Bugünlerde en çok konuştuğumuz konu Çiftlik Bank, Anadolu Farm gibi şirketlerin yarattığı mağduriyetler, Çiftlik Bank “CEO”su Mehmet Aydın’ın 650.000 Dolar’lık lüks cipi, kaçtığı söylenen Uruguay’a giderek kendisine ulaşmaya çalışan mağdurların biraz da mizah katılmış olarak Galatasaray’ın kalecisi Muslera’yla görüşmek için kendi aralarında yaptıkları yazışmalar.

Peki nedir bu Çiftlik Bank hikayesi? Açıkçası bu tarz uygulamaları hiç kullanmadığım için 1 Milyarlık vurgun ve her yerde Mehmet Aydın’ın deste deste dolarlarla çektiği videoları görünce konuyu kısaca araştırdım. Çiftlik Bank sanal bir uygulama ve siz elinizdeki telefondan koyun, inek vb hayvanları besleyerek para kazanıyorsunuz. Yapılanma saadet zincirine benzer, yeni üye kazandıran üyeler ekstra kazanç elde ediyor ve yılda 1’e 2.2 kar payı vadeden bir yapıdan bahsediyoruz. Şirket merkezi Kıbrıs ve CEO olarak anılan Mehmet Aydın daha önce rap müzik yapmış farklı şekilde ünlü olmaya çalışmış 27 yaşında GİRİŞİMCİ(!) ruhlu genç bir adam.

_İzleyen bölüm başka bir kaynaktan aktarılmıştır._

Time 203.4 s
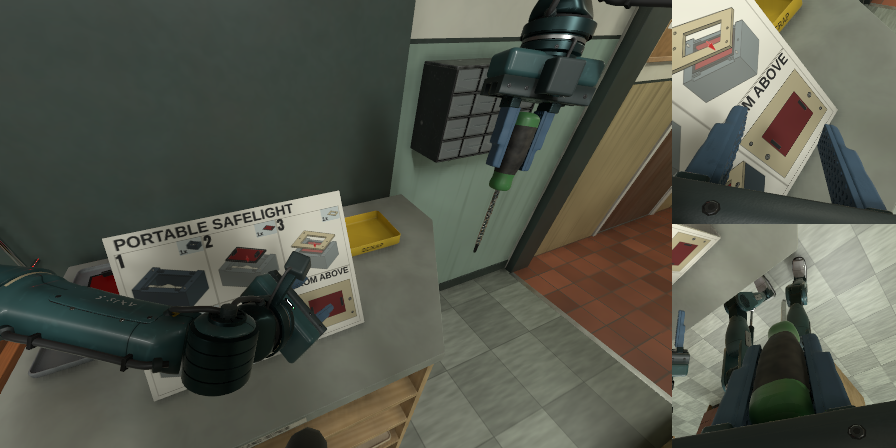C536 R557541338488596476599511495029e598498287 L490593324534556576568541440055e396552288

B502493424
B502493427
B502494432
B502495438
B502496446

Elimizdeki sonuç bakımından irdelenmesi gereken birkaç konu var. Öncelikle böyle bir yapılanmaya daha doğrusu vurguna kamu kurumlarının nasıl izin verdiği? Biz önleyici tedbirler almaktansa hep iş işten geçtikten sonra adım atıyoruz bu da ciddi mağduriyetlere sebep oluyor. Şirketin içi boşaltıldıktan sonra malvarlığına konulan tedbirin açıkçası bir esprisi kalmıyor. Mağdurların başvuracağı yollardan en mantıklısının ilgili kamu kurumlarına karşı hukuki yola başvuru yapmak olacağını düşünüyorum. Bu konuda ayrıca yasalardaki açıklarla ilgili bir an önce gerekli düzenlemeler yapılmalı, denetimler sıkılaştırılmalıdır.

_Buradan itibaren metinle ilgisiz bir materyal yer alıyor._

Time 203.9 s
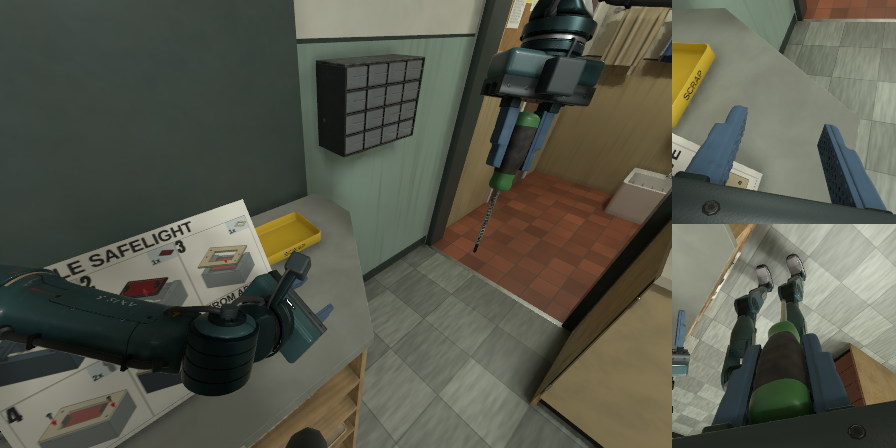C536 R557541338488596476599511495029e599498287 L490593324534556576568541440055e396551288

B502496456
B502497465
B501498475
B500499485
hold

Devletimizin bu raddeye gelen şirket işlemlerine izin vermesinin, zamanında gerekli tedbiri almamasının yanında sosyolojik olarak incelenmesi gereken konu, insanların bu sisteme neden ve nasıl dahil olduğu? Emeksiz para kazanabileceğini düşünen yüzlerce belki binlerce kişi mülkünü satarak, kredi çekerek şirkete üye olmuş durumda ve bildiğim kadarıyla her kesimden ve meslek grubundan insan da mağdurlar arasında. Daha önce yaşanan Jet Fadıl, Titan saadet zinciri gibi birçok örnek gözümüzün önündeyken neden hala bu tarz bir nevi dolandırıcılık hikayelerine kanabiliyoruz? Çiftlik Bank bu güveni nasıl tesis edebildi, ikna kabiliyetleri mi yüksek yoksa bizler mi sorgulamadan adım atıyoruz? Orta gelirli bir insanın elindeki tek mülkü satarak parasını kullanması o kişi için büyük risktir ve bu riski alarak bir işe girişmesi için ya işi bilerek ve iyi okuyarak sonucu öngörerek girmiş olmalı ya da bilinçsizce(!) oturduğu yerden para kazanmanın cazibesi ile varını yoğunu dökmüş olmalıdır ki maalesef ikinci seçenek ağır basıyor. Aklımızı kullanmalıyız ve bu konuda toplumun bilinçlendirilmesi için yerel anlamda çalışmalar yapılması gerektiğine inanıyorum. İnsanlar yasalar ile her şeyin çözülebileceği anlayışından çıkarılmalı.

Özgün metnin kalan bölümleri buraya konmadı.